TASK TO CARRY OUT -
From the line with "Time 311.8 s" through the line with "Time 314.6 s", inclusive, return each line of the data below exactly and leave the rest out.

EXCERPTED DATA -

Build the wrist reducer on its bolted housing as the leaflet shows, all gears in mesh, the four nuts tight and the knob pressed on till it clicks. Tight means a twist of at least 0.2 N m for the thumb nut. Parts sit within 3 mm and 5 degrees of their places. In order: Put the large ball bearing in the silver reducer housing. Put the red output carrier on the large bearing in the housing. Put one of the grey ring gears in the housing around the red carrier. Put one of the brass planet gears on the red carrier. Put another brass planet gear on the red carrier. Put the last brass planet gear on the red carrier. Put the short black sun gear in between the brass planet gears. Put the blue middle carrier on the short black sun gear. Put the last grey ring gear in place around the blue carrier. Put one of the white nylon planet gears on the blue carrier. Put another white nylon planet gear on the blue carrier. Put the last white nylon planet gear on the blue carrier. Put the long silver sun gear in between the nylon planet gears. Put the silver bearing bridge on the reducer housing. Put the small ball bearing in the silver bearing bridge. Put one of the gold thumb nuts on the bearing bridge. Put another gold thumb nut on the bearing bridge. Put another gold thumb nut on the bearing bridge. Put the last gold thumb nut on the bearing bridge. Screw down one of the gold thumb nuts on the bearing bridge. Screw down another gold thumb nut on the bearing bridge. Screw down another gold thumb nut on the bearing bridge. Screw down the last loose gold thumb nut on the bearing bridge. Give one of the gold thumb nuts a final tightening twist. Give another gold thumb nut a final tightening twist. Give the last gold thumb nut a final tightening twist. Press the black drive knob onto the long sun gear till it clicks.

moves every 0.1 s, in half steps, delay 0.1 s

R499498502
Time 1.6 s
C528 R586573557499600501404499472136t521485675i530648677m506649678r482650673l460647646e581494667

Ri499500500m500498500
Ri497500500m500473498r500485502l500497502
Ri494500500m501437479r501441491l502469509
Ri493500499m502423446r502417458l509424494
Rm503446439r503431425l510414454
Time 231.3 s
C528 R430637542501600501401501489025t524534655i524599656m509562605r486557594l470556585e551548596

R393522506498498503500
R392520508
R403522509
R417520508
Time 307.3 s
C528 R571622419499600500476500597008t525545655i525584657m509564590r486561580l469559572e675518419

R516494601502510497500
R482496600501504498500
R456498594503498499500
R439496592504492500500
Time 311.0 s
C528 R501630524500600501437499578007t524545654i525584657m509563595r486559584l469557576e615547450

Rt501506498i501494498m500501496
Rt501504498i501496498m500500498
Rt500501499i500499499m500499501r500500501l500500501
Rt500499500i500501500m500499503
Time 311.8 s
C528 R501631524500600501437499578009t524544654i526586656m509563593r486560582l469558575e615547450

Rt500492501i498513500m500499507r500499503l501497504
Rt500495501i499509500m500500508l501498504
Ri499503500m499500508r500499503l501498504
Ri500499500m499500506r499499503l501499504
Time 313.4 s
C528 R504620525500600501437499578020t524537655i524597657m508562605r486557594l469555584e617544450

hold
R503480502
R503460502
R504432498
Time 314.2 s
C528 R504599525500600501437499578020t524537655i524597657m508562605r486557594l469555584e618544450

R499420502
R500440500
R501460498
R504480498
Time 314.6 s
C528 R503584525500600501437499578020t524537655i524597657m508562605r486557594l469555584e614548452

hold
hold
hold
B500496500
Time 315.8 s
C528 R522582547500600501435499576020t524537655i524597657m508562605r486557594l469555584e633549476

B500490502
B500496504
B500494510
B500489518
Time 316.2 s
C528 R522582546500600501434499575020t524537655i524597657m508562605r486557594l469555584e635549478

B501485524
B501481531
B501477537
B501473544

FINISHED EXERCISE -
Time 311.8 s
C528 R501631524500600501437499578009t524544654i526586656m509563593r486560582l469558575e615547450

Rt500492501i498513500m500499507r500499503l501497504
Rt500495501i499509500m500500508l501498504
Ri499503500m499500508r500499503l501498504
Ri500499500m499500506r499499503l501499504
Time 313.4 s
C528 R504620525500600501437499578020t524537655i524597657m508562605r486557594l469555584e617544450

hold
R503480502
R503460502
R504432498
Time 314.2 s
C528 R504599525500600501437499578020t524537655i524597657m508562605r486557594l469555584e618544450

R499420502
R500440500
R501460498
R504480498
Time 314.6 s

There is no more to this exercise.